I’m thinking some kind of irrevocable trust set up for estate planning purposes (not self-settled by the way) or a revocable trust set up with the beneficiary as someone other than the guy doing the flip/wholesale work. May be even an SD IRA or an entity owned by one.

I tend to agree with you that a grantor trust with the beneficiary as the guy doing the flips/wholesale doesn’t avoid the taxes, but I have seen people push the case by declaring the intent of the LLC as buy/hold or long term investing and then authorize quick sales via resolution to increase liquidity, build reserves, finance better investments, dump dogs, or anything else that will justify a quick sale in light of the declared intent to avoid dealer status.

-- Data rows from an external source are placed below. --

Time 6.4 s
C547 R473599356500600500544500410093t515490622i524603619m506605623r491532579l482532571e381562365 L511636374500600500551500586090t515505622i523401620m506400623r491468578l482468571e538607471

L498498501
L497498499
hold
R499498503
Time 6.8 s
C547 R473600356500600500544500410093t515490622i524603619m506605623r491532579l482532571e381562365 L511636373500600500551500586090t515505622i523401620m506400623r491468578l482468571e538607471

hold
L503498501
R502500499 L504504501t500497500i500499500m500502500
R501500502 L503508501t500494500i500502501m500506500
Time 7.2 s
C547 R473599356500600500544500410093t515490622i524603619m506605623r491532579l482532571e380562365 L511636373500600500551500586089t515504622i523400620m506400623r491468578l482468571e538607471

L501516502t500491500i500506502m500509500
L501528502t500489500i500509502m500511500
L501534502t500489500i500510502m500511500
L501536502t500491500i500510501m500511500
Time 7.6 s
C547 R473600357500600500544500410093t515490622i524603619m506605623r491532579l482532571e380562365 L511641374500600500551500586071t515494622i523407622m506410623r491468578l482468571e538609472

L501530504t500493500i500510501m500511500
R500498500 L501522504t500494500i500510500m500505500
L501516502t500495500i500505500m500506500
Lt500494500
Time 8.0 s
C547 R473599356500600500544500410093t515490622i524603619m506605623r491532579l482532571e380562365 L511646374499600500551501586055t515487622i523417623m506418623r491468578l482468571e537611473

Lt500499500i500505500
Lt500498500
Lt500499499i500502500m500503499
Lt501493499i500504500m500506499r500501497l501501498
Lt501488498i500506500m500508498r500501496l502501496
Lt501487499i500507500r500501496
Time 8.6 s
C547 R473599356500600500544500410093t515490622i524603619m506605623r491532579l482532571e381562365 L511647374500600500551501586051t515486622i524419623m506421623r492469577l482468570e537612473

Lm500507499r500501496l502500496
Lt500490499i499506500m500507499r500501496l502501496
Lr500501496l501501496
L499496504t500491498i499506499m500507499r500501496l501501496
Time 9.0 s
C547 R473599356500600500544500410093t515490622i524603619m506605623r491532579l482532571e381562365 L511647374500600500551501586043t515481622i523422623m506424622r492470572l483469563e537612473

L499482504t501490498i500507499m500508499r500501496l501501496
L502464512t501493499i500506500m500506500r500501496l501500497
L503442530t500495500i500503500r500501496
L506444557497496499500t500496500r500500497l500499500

I don’t know if you see this in your practice, but the investors around me are switching to tax reporting on the 1065 because of its lower audit rate relative to the schedule E and think there’s less risk this way when they push aggressive strategies. I think anything is OK until the IRS says no (e. g. Private Annuity Trusts), but I’m not the guy paying the bill if/when these guys get called. I like to push things, but I tend to do things that have some basis in code, case law, PLR, or some other authoritative ruling. What I won’t do is tax evasion or fraud. There are too many legitimate ways to reduce taxes without resorting to that.

It’s OK we disagree. The dialogue is good and everyone learns by seeing other opinions.